Qwen 3.7 Max Balance

WebDev #7 · $0.25/M

Strong frontend at reasonable price.

MiniMax M3 Budget

WebDev #16 · Open weights · $0.22/M

Best open-source WebDev pick. Self-hostable.

Agentic / Long-horizon

GLM-5.2 Best

Agent Arena #7 · Confirmed Success 9.13% · $0.90/M

Highest task completion among open models for multi-step agentic work.

Kimi K2.6 Balance

Agent Arena #18 · Steerability 4.14% · $0.70/M

Balanced agent. Good correction handling and tool reliability.

DeepSeek V4 Flash Budget

Agent Arena #17 · $0.06/M

Surprisingly strong tool use for the price.
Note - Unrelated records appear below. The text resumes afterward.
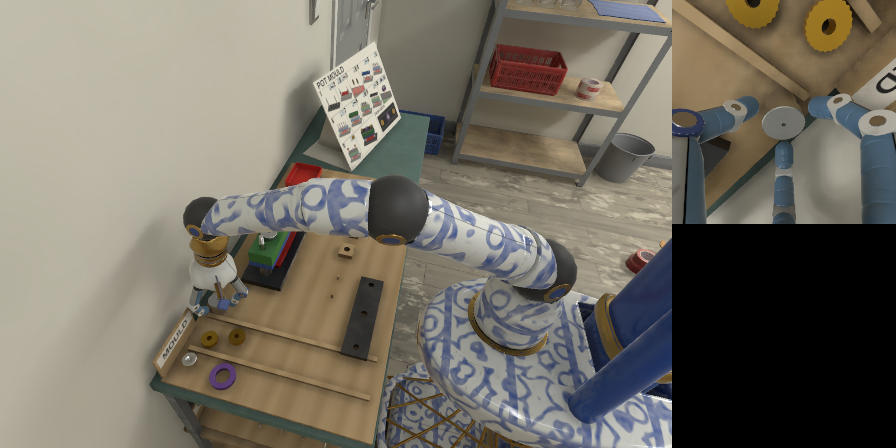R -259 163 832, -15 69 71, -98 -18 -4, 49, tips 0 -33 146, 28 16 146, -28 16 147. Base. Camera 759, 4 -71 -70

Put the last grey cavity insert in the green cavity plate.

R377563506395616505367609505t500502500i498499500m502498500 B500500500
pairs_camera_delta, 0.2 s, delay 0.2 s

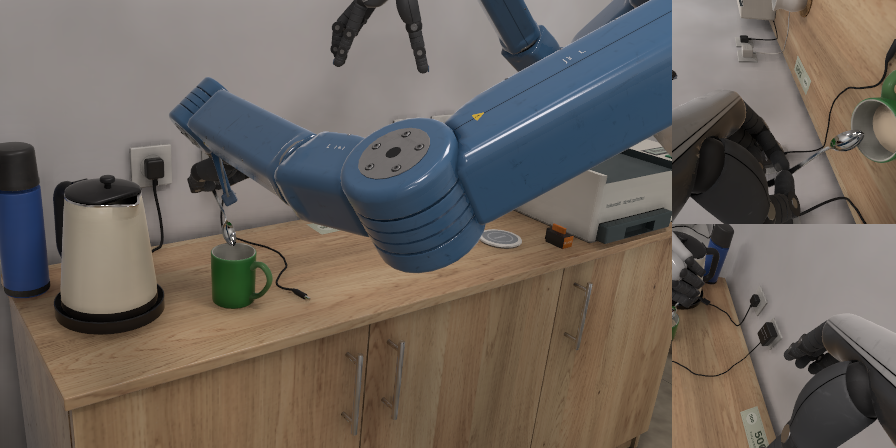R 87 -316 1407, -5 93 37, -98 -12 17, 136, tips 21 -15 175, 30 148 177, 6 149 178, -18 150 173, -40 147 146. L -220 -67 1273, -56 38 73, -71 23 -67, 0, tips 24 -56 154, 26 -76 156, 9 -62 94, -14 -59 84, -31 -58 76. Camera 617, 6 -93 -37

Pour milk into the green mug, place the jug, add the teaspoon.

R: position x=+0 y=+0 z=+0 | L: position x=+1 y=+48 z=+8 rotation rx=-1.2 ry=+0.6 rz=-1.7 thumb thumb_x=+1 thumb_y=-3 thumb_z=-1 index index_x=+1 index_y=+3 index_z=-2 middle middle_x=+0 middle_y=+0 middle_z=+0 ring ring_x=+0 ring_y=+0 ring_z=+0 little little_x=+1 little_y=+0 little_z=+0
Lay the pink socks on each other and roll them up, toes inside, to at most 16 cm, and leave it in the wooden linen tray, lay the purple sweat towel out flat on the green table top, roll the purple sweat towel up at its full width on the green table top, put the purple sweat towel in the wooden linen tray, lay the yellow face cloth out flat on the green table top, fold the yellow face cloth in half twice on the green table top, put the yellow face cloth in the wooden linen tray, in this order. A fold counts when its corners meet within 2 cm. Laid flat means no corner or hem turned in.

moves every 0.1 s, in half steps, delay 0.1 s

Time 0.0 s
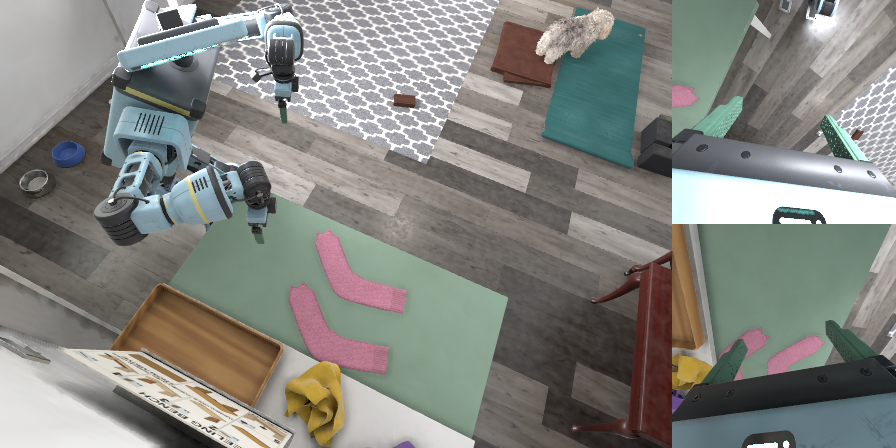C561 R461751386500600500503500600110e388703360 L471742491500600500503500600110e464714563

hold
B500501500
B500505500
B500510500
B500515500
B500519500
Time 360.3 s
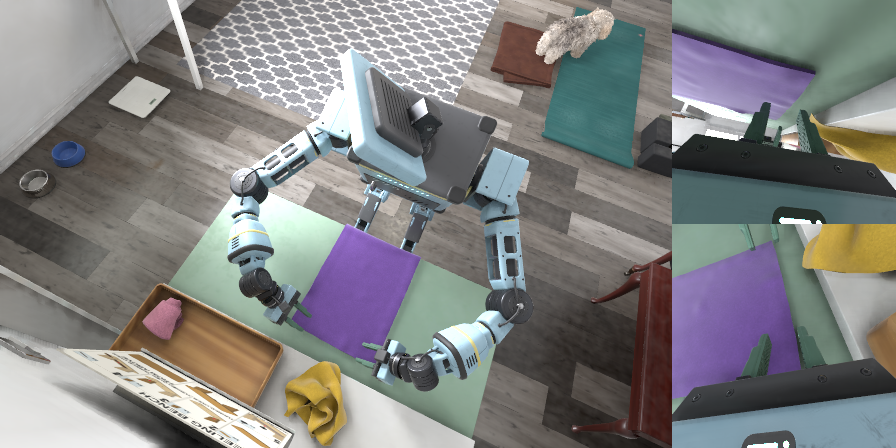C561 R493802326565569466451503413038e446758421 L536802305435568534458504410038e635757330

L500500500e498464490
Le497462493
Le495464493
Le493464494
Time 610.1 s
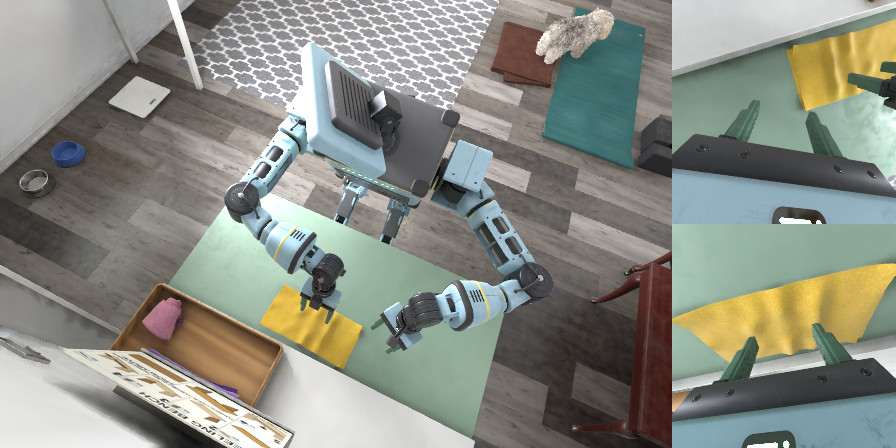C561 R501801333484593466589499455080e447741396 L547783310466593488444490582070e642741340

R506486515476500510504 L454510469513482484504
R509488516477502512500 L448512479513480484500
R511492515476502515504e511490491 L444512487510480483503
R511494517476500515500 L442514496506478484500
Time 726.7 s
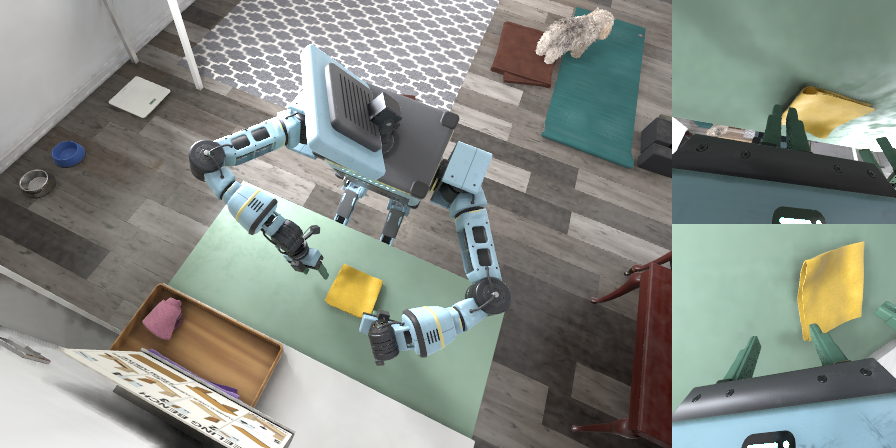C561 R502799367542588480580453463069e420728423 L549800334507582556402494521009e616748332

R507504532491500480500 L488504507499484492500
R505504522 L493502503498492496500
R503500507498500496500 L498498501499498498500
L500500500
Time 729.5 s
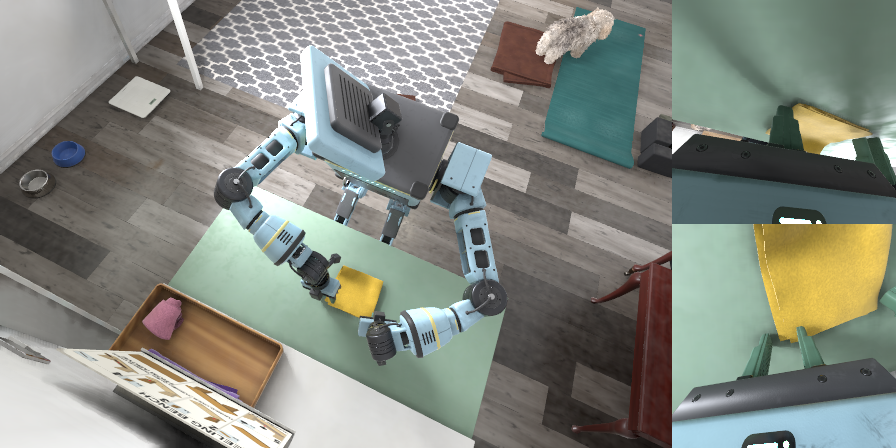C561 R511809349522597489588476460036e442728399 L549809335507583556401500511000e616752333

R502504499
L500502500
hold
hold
Fast.

Quick Fixes

Kimi K2.6 Best

Text #34 · Coding #13 · $0.70/M

Fast, reliable, good for small coding tasks.

DeepSeek V4 Flash Balance

$0.06/M · 103 tok/s

Best speed/price ratio for rapid iterations.

MiMo V2.5 Budget

$0.06/M · 89 tok/s

Cheapest acceptable fallback for trivial edits.
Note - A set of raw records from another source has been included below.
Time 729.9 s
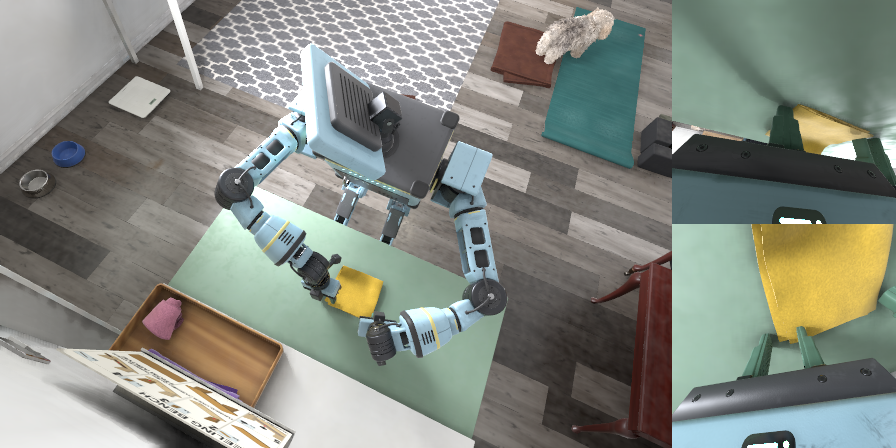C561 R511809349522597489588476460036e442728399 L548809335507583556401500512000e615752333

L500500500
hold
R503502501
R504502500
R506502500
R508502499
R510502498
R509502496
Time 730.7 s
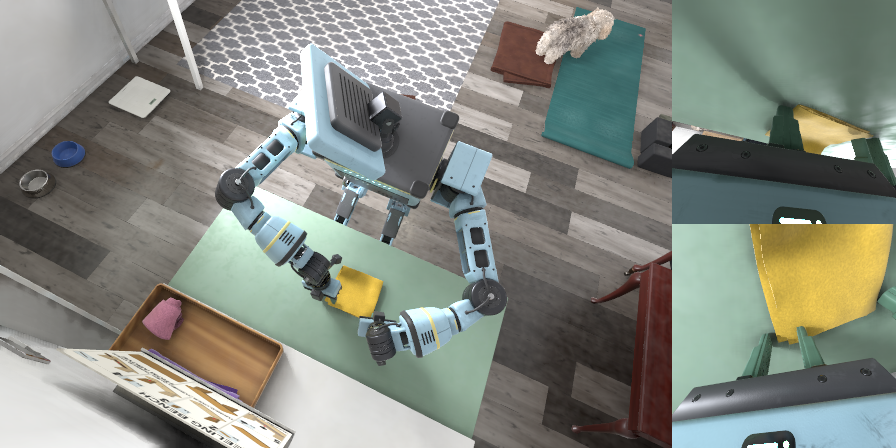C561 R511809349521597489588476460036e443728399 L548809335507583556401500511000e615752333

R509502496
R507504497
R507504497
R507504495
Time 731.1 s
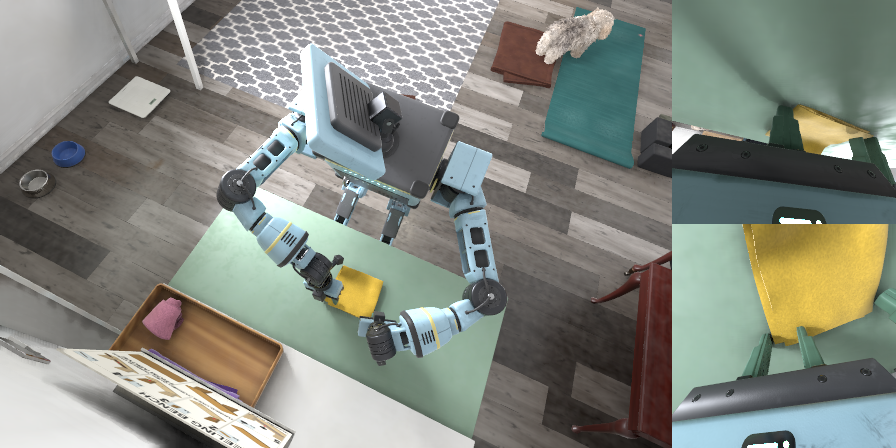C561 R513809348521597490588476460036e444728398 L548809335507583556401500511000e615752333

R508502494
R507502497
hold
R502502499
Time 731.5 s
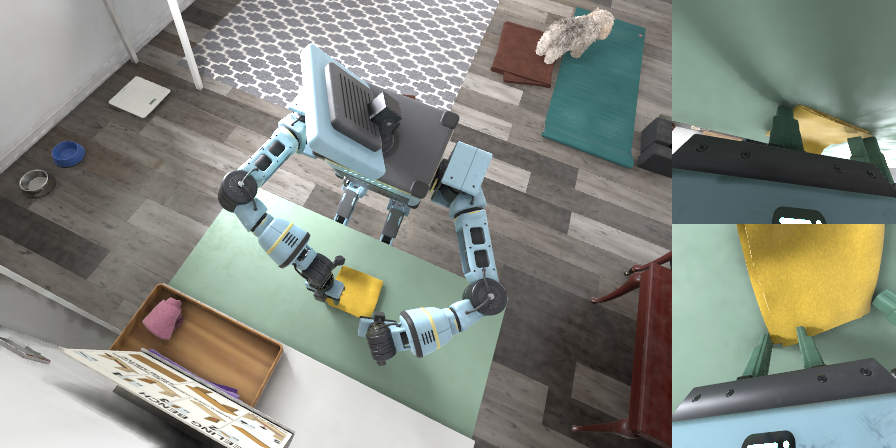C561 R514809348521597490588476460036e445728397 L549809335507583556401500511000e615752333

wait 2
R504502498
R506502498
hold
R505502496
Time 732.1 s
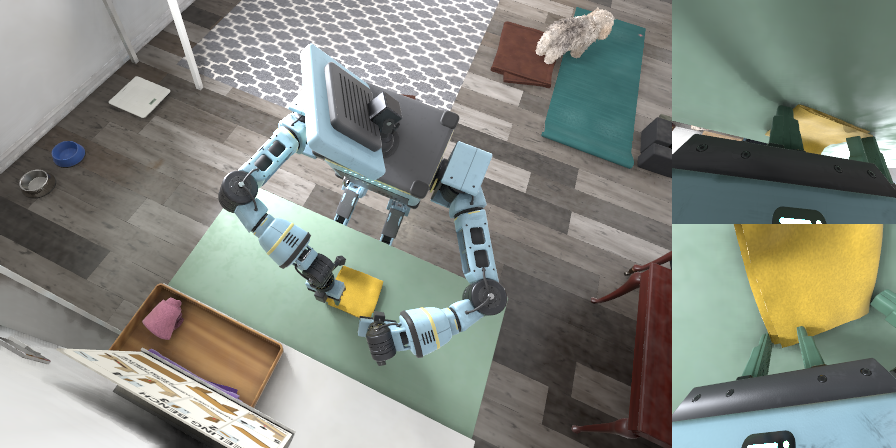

Pair a planner with an executor. Planner designs; executor implements without laziness.

Tier	Planner	Executor	Use Case	Cost
Premium	GLM-5.2	MiMo V2.5 Pro	Long-horizon refactor, ambiguous requirements	$$$
Balanced	Qwen 3.7 Max	Kimi K2.7 Code	Daily feature work, production code	$$
Budget	DeepSeek V4 Pro	DeepSeek V4 Flash	Prototyping, small tasks, high volume	$

Premium Combo Rationale

GLM-5.2 creates the most durable plans for messy, long-running tasks. MiMo V2.5 Pro executes them faithfully without overthinking or skipping steps.

Balanced Combo Rationale

Qwen 3.7 Max offers the best reasoning-per-dollar for planning. Kimi K2.7 Code is a code specialist that respects the plan.

Budget Combo Rationale

DeepSeek V4 Pro plans cheaply (but verbose). V4 Flash executes fast and cheap. Accept the token inefficiency for the price.
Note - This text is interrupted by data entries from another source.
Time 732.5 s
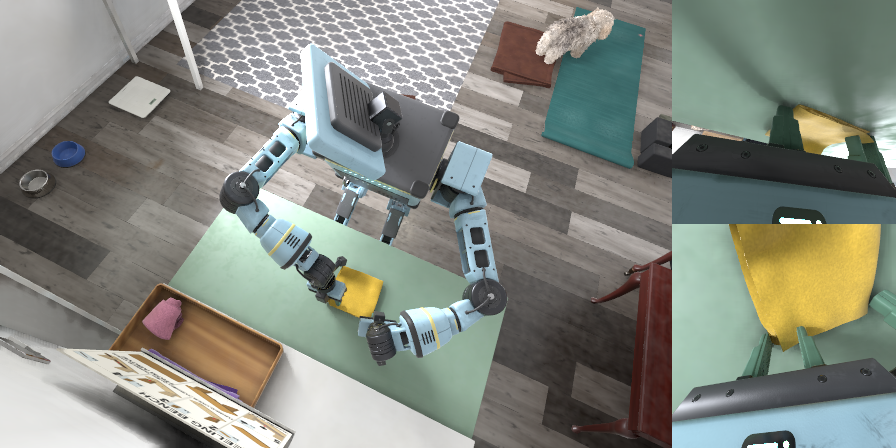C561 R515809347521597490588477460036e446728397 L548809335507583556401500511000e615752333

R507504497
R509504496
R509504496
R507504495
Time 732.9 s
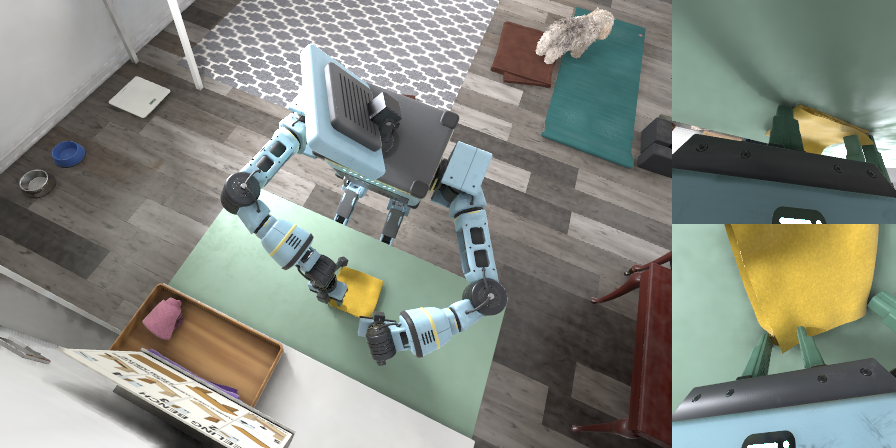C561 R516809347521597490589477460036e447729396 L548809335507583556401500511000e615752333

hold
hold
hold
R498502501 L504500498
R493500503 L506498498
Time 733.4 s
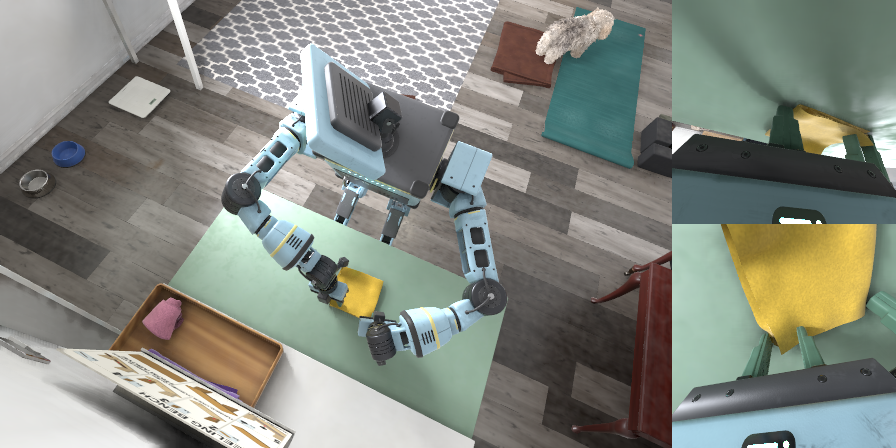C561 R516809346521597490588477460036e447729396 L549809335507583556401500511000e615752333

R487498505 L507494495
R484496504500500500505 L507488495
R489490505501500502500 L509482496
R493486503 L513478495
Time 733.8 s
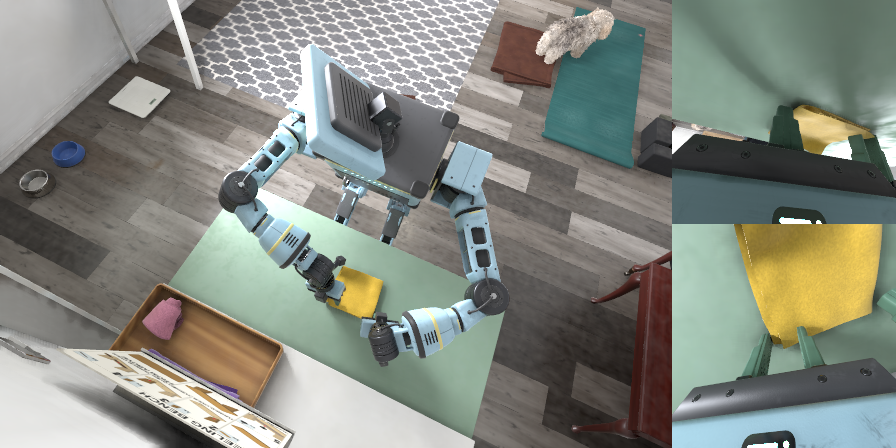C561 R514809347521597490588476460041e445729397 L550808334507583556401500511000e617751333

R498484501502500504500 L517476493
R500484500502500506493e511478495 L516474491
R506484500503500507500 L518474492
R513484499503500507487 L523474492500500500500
What "faithful execution" means

A good executor implements the exact plan: no skipped files, no placeholder functions, no unilateral simplifications. Measured mainly by Instruction Following and Coding scores on LMArena.

Data sources

LMArena (Text, WebDev, Agent Arena), Artificial Analysis Intelligence Index, GLM-5.2 release benchmark table, r/LocalLLaMA community reports. Data window: June–July 2026.

MiniMax M3

Reports of thinking loops and "horrible code" in OpenCode. Sparse attention still maturing in llama.cpp. Great WebDev leaderboard rank, but unreliable for complex agentic execution.

DeepSeek V4 Pro

1.6T params but "too big for such midrange performance" per community. Low intelligence density: needs ~10x more tokens than GPT-5.5 for similar output. Budget planning only.

MiMo V2.5 Pro

Occasional loops reported. Not yet in Agent Arena top 28, so long-horizon tool use is less proven than GLM-5.2 or Kimi.

GLM-5.2

Premium price ($0.90/M). Can over-plan for simple tasks. Best reserved for long-horizon or ambiguous work.

Kimi K2.7 Code

Newer variant with less community review than K2.6. Code-specialized but general discussion is weaker than Qwen 3.7 Max.

MiniMax M2.7

Intelligence 38 (lowest in this list), yet Agent Arena users rank it #1 in confirmed success and praise. Weird outlier. Try it if tool reliability matters more than raw reasoning.